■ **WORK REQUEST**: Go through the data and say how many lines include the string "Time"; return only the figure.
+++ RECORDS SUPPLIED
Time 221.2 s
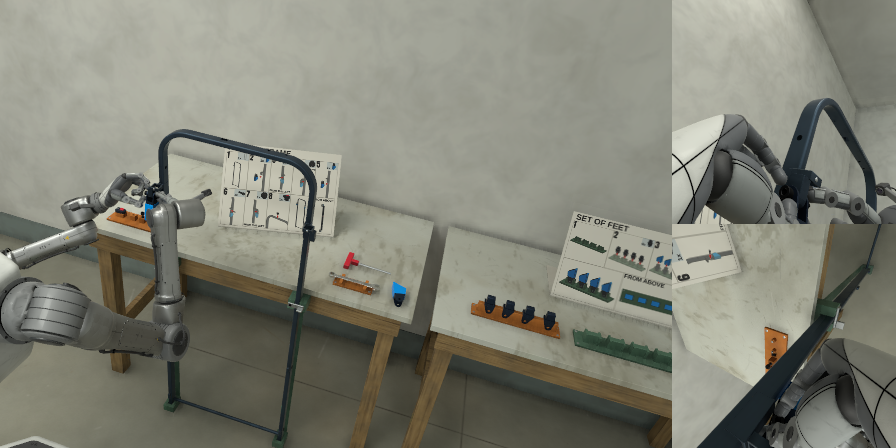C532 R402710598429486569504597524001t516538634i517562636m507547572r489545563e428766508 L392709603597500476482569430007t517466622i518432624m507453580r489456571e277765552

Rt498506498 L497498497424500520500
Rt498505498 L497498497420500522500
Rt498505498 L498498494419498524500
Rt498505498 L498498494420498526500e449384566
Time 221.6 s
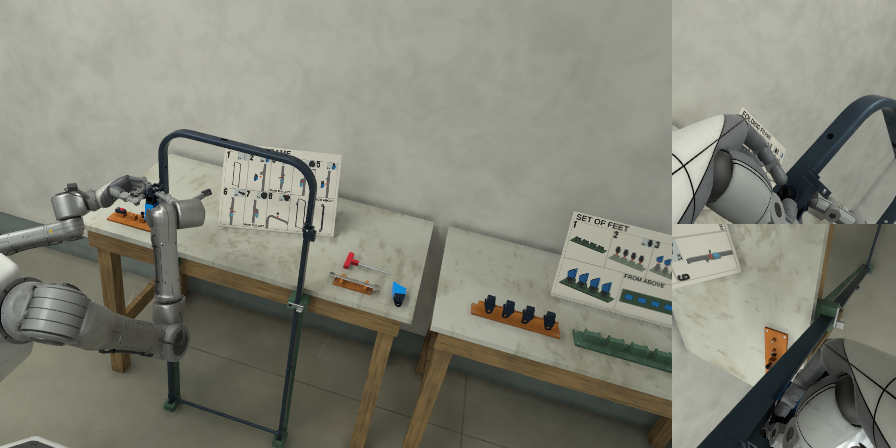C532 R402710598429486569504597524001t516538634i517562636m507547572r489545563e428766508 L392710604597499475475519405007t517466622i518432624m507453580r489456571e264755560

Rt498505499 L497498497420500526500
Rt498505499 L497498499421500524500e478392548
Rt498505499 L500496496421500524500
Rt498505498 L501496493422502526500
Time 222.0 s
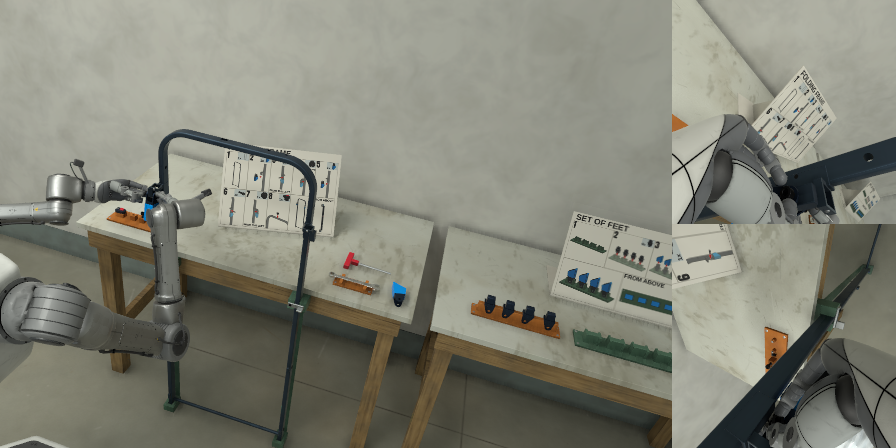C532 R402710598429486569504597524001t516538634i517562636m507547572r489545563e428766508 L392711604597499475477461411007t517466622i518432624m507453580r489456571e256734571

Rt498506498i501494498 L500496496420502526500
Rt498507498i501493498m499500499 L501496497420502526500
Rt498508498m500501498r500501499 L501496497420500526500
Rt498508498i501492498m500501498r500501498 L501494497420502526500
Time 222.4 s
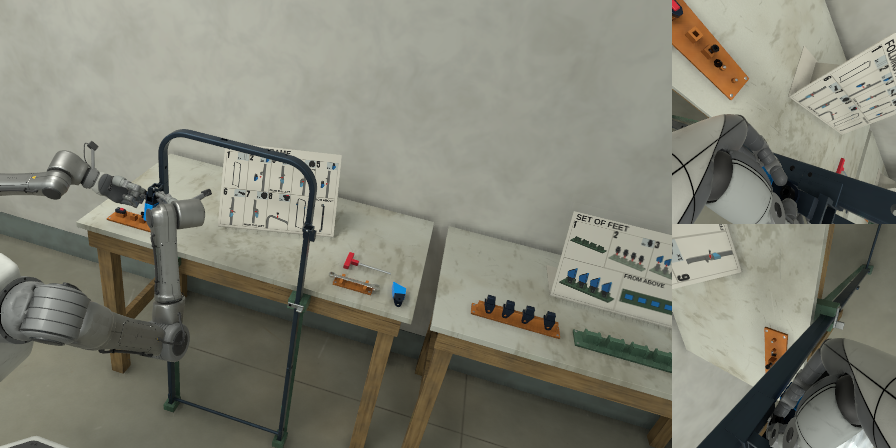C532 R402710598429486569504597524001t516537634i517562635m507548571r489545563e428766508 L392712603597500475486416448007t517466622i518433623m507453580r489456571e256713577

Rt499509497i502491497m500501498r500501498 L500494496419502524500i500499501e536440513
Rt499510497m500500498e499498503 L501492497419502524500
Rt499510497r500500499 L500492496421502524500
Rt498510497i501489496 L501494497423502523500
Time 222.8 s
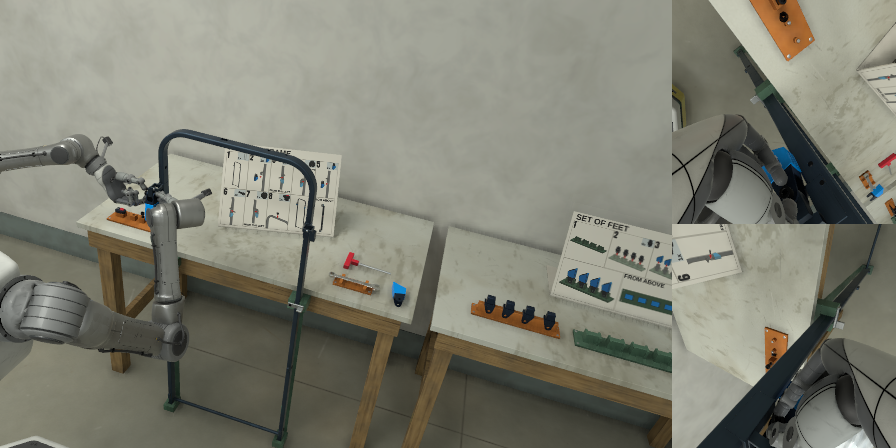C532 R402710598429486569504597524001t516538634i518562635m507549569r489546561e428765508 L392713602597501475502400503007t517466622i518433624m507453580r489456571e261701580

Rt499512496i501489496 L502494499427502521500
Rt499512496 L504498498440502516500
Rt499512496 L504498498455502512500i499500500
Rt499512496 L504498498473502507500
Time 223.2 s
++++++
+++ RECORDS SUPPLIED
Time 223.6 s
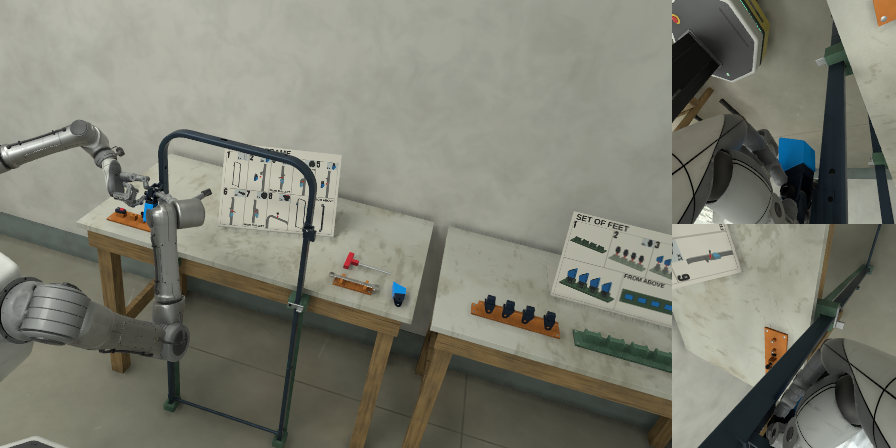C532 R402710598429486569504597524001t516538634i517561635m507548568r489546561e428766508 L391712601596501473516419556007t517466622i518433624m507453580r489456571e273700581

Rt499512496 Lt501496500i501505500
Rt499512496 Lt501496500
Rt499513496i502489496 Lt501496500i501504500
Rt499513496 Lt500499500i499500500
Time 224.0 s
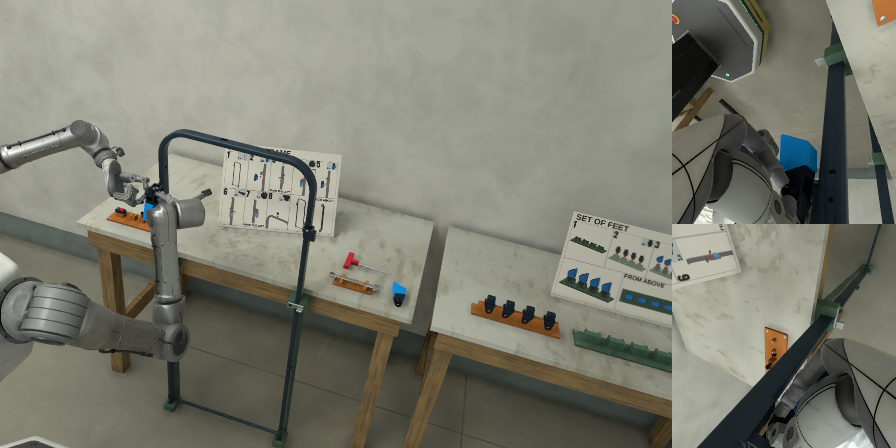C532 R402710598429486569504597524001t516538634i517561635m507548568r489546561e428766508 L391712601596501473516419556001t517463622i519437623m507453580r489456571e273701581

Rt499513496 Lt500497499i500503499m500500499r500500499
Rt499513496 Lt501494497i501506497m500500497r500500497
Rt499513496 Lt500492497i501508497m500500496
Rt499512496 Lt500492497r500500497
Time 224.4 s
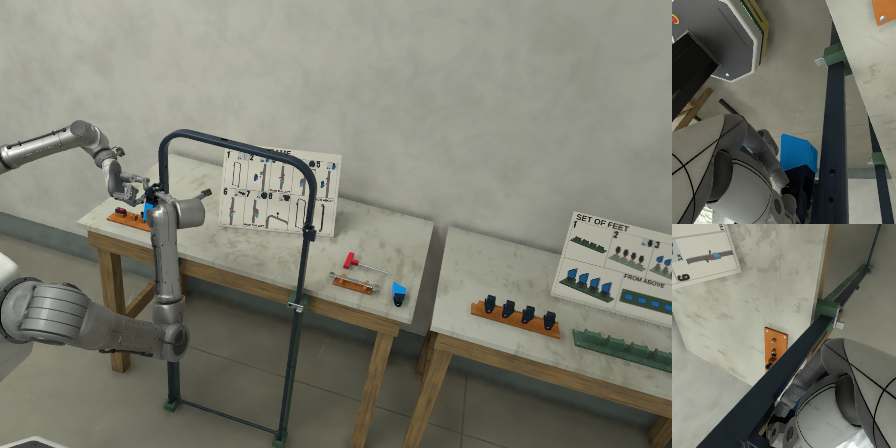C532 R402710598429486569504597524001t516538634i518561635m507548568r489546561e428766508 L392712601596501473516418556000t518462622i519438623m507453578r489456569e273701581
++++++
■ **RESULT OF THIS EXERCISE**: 9